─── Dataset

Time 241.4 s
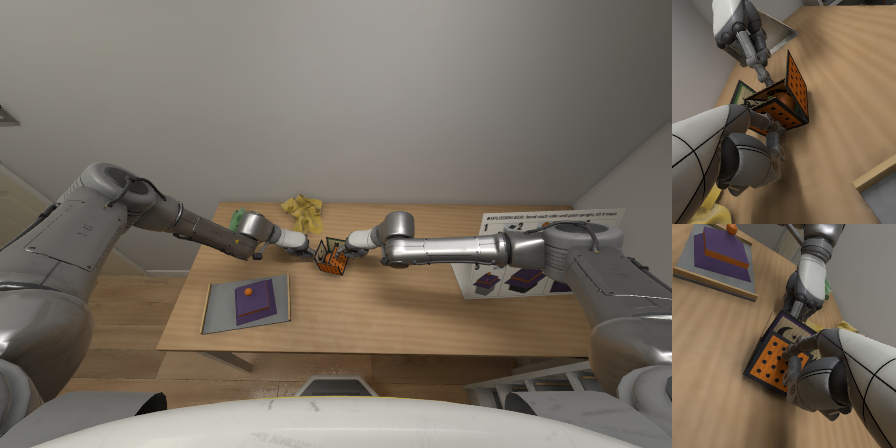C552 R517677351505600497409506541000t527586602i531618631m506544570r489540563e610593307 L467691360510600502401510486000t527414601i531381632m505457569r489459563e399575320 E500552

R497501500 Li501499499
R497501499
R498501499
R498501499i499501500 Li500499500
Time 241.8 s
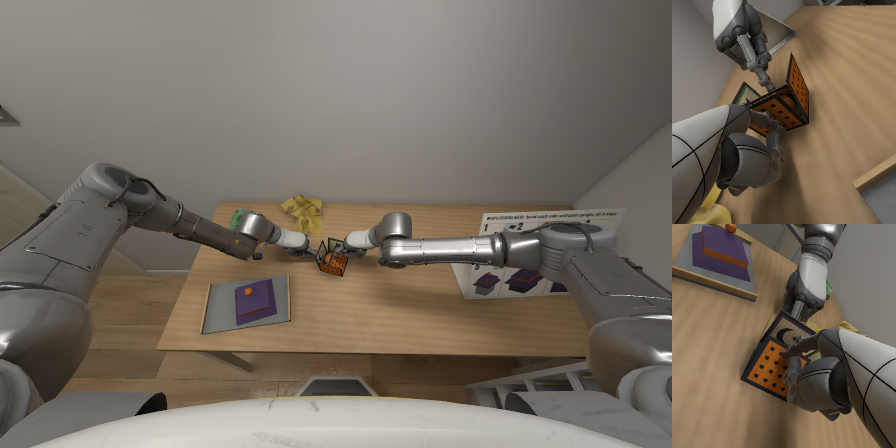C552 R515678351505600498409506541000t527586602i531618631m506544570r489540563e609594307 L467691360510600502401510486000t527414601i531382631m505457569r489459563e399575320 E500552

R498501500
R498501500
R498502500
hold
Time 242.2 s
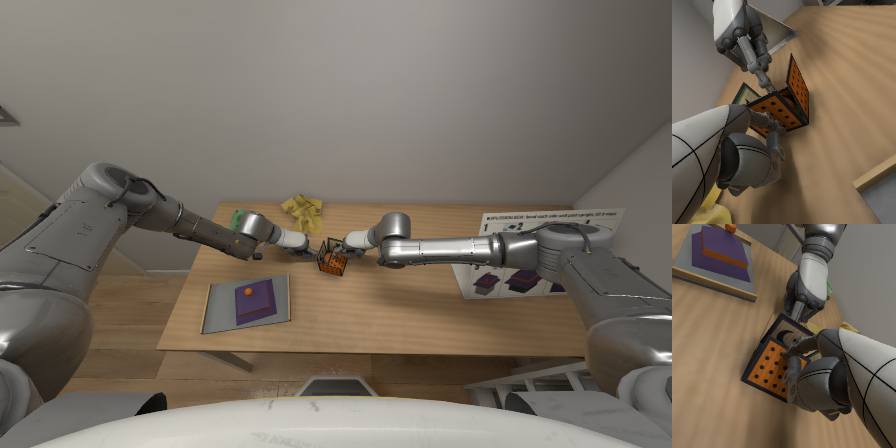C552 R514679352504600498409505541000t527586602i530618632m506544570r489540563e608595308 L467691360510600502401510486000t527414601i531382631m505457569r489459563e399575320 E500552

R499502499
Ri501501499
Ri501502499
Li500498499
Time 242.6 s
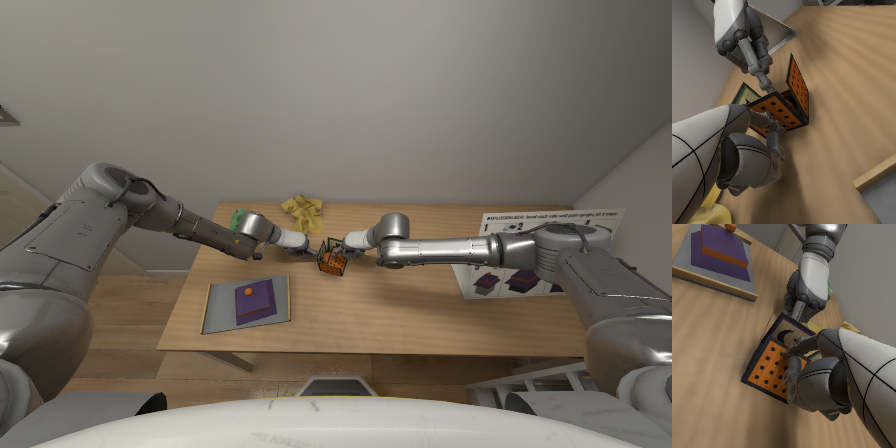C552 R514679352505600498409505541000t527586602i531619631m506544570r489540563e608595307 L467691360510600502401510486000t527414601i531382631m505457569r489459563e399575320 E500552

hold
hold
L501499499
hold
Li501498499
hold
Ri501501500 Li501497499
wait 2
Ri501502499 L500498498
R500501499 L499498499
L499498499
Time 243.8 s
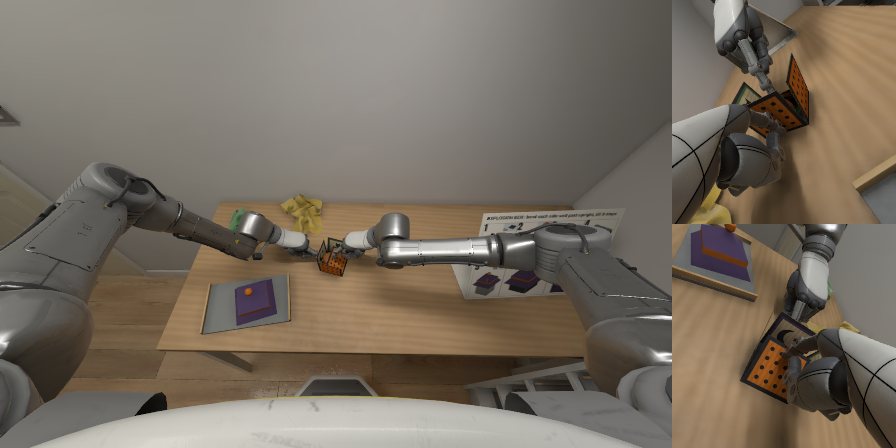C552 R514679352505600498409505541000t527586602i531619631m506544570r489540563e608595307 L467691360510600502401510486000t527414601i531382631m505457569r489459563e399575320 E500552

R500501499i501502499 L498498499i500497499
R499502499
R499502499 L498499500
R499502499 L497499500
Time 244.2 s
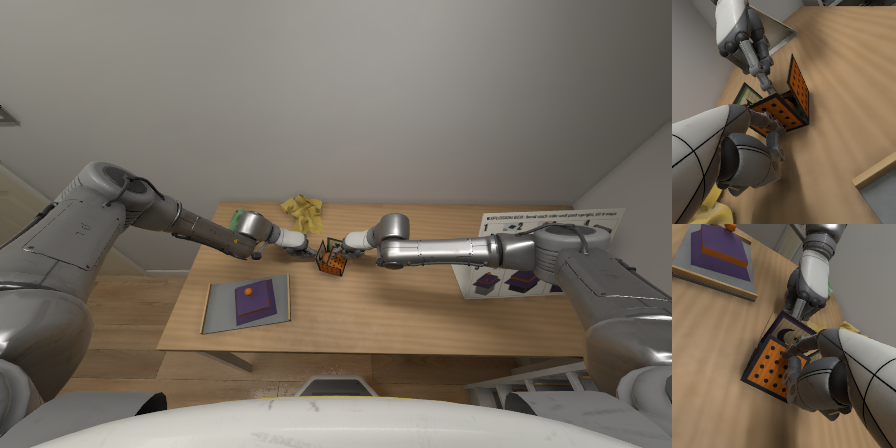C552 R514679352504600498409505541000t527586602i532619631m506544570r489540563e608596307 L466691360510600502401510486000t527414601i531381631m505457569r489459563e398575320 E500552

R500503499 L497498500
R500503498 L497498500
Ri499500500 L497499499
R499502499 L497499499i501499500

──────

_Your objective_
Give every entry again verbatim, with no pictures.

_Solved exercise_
Time 241.4 s
C552 R517677351505600497409506541000t527586602i531618631m506544570r489540563e610593307 L467691360510600502401510486000t527414601i531381632m505457569r489459563e399575320 E500552

R497501500 Li501499499
R497501499
R498501499
R498501499i499501500 Li500499500
Time 241.8 s
C552 R515678351505600498409506541000t527586602i531618631m506544570r489540563e609594307 L467691360510600502401510486000t527414601i531382631m505457569r489459563e399575320 E500552

R498501500
R498501500
R498502500
hold
Time 242.2 s
C552 R514679352504600498409505541000t527586602i530618632m506544570r489540563e608595308 L467691360510600502401510486000t527414601i531382631m505457569r489459563e399575320 E500552

R499502499
Ri501501499
Ri501502499
Li500498499
Time 242.6 s
C552 R514679352505600498409505541000t527586602i531619631m506544570r489540563e608595307 L467691360510600502401510486000t527414601i531382631m505457569r489459563e399575320 E500552

hold
hold
L501499499
hold
Li501498499
hold
Ri501501500 Li501497499
wait 2
Ri501502499 L500498498
R500501499 L499498499
L499498499
Time 243.8 s
C552 R514679352505600498409505541000t527586602i531619631m506544570r489540563e608595307 L467691360510600502401510486000t527414601i531382631m505457569r489459563e399575320 E500552

R500501499i501502499 L498498499i500497499
R499502499
R499502499 L498499500
R499502499 L497499500
Time 244.2 s
C552 R514679352504600498409505541000t527586602i532619631m506544570r489540563e608596307 L466691360510600502401510486000t527414601i531381631m505457569r489459563e398575320 E500552

R500503499 L497498500
R500503498 L497498500
Ri499500500 L497499499
R499502499 L497499499i501499500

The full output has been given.